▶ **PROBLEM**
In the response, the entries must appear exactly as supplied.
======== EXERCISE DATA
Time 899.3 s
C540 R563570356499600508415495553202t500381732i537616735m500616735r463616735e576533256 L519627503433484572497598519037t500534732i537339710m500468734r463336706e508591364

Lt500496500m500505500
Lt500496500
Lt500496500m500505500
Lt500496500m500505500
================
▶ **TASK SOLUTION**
Time 899.3 s
C540 R563570356499600508415495553202t500381732i537616735m500616735r463616735e576533256 L519627503433484572497598519037t500534732i537339710m500468734r463336706e508591364

Lt500496500m500505500
Lt500496500
Lt500496500m500505500
Lt500496500m500505500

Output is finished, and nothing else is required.